Police in northwestern Pakistan have launched a manhunt for suspects, together with a Muslim professor, accused of killing a colleague from the minority Ahmadiyya sect following arguments on faith, officers mentioned.
On Monday, two males in Peshawar metropolis shot useless Naeemuddin Khattak, who held a doctorate in zoology and was a instructor at a university, police officer Ashoor Khan informed the dpa information company on Tuesday.
Khattak’s brother informed police a Muslim professor from one other school with whom the 56-year-old sufferer had heated arguments on faith shot him, Khan mentioned.
“We’re raiding attainable hideouts to arrest the suspect,” the police officer mentioned.
The incident occurred two months after a Pakistani-American man who belonged to the Ahmadiyya sect was shot useless inside a court docket throughout his trial below Pakistan’s blasphemy regulation.
The US State Division criticised the killing, urging Pakistan to repeal such legal guidelines to forestall crimes triggered by spiritual hatred.
Pakistan’s 4 million-strong Ahmadiyya group has confronted demise, intimidation and a sustained hate marketing campaign for many years.
Ahmadis insist they comply with Islam.
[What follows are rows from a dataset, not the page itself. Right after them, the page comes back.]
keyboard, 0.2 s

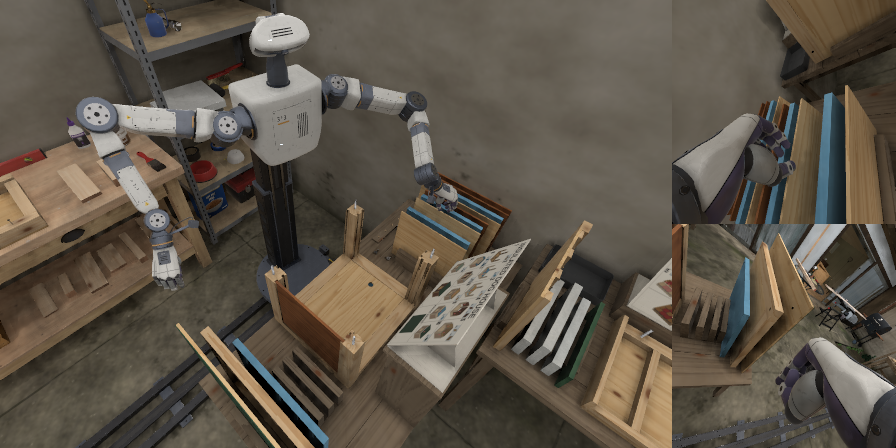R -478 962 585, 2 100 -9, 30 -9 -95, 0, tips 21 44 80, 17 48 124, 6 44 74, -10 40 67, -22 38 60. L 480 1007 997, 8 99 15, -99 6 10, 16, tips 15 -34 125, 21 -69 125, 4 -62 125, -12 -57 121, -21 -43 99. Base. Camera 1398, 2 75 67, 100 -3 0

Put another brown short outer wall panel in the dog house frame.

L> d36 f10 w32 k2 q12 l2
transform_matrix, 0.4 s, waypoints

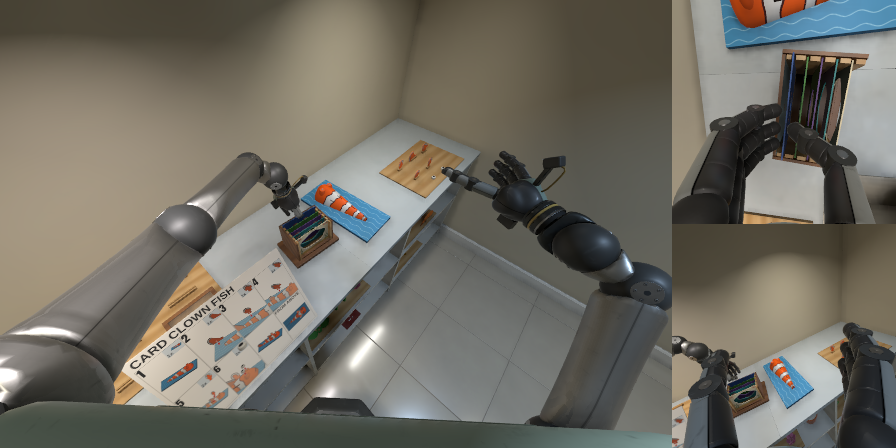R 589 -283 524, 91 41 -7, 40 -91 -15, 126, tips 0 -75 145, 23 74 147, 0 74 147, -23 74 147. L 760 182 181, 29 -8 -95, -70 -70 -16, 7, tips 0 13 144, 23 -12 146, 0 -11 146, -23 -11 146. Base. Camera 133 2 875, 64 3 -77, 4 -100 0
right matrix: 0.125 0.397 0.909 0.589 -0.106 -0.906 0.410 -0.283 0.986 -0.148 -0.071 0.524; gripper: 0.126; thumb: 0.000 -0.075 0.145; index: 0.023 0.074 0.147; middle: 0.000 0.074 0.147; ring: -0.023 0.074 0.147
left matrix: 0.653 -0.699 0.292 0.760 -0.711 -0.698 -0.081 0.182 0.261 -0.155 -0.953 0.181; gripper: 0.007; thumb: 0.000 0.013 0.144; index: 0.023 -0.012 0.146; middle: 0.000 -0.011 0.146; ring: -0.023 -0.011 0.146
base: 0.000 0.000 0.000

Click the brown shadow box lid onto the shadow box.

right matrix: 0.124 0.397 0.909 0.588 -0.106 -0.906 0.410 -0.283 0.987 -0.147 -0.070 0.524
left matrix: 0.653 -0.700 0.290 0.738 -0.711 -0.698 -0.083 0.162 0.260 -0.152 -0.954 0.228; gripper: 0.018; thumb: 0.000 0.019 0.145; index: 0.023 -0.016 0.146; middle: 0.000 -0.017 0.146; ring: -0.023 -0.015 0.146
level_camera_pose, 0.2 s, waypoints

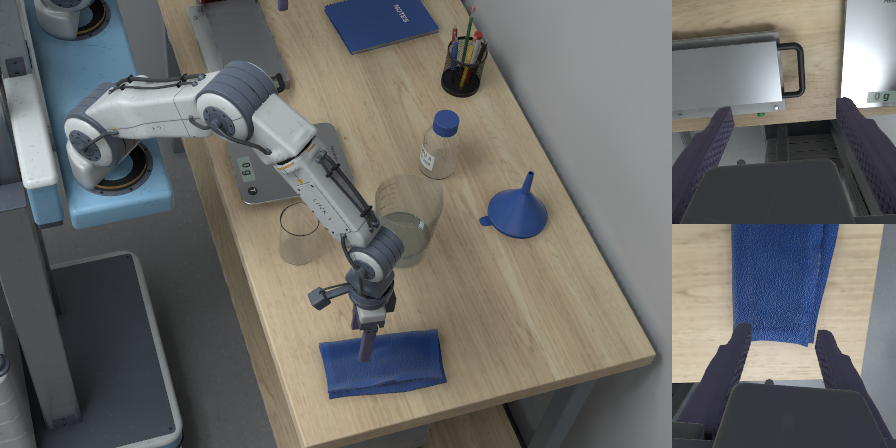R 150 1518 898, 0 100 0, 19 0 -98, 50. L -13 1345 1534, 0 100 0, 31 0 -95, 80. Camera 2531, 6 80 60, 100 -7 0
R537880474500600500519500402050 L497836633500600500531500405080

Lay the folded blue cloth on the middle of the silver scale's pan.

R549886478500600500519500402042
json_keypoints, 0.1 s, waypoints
Nevertheless, Pakistan declared the group non-Muslim in 1974 for concerning their sect’s founder, Ghulam Ahmad, as a prophet. Orthodox Islam holds Muhammad was its final prophet.
Greater than 260 members of the sect have been killed in gun or bomb assaults since 1984 when the sectarian violence began in Pakistan, in response to statistics compiled by the neighborhood.